M. ..... répondant aux observations de M. ..... en ce qui touche les tendances que pourrait avoir le comité des cultes à empiéter sur l'ordre spirituel des attributions ecclésiastiques, déclare que pour sa part il proteste de sa profonde soumission aux lois de l'Église en ce qui touche l'ordre spirituel et les règles de la discipline intérieure; il ne pense pas que le comité ait eu jamais l'intention de faire là-dessus le moindre empiétement; car, s'il en était autrement, il serait des premiers à formuler son opposition. Quant à ce qui est de la question en elle-même, c'est-à-dire du rappel proposé de l'art. 26 de la Loi organique de l'an X, il pense qu'il n'y a pas opportunité à la traiter dans le moment présent, et qu'elle trouvera bien plus naturellement sa place dans la discussion des divers travaux préparatoires auxquels, selon lui, le comité des cultes devra bientôt se livrer pour la révision des lois organiques et concordataires qui ont réglé jusqu'ici d'une manière si imparfaite les rapports de l'Église avec l'État ; il demande en conséquence, que sans aller plus avant dans cette discussion, qu'il considère à la fois comme inopportune et à certains égards comme dangereuse, l'ajournement en soit prononcé.

.....

M...... partage l'opinion émise par M. au point de vue général des empiétements reprochés au comité des cultes.
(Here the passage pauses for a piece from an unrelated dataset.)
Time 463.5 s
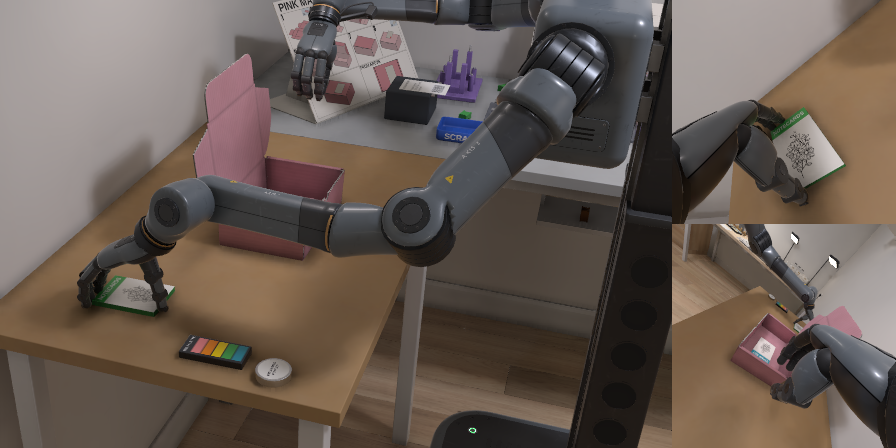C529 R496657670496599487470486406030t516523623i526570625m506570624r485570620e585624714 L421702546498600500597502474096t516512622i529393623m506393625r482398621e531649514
Il voudrait cependant, sur la question spéciale, que le comité ait une opinion faite ou au moins préparée pour le cas où elle serait soulevée au sein de l'Assemblée. Il pense que si l'argument est présenté dans sa crudité, il trouvera de l'écho dans l'Assemblée, car il est puissant. La loi existe, elle est formelle; on ne peut que l'exécuter ou la réformer. Vainement l'on dit qu'elle n'a pas été exécutée; il suffit qu'el'e

existe. La question du recrutement est de nature à donner à ce débat un intérêt d'actualité qui rendra l'exécution de la loi indispensable. Pour sa part, il voudrait qu'elle fût exécutée.

L'ajournement de cette question est mis aux voix et

adopté.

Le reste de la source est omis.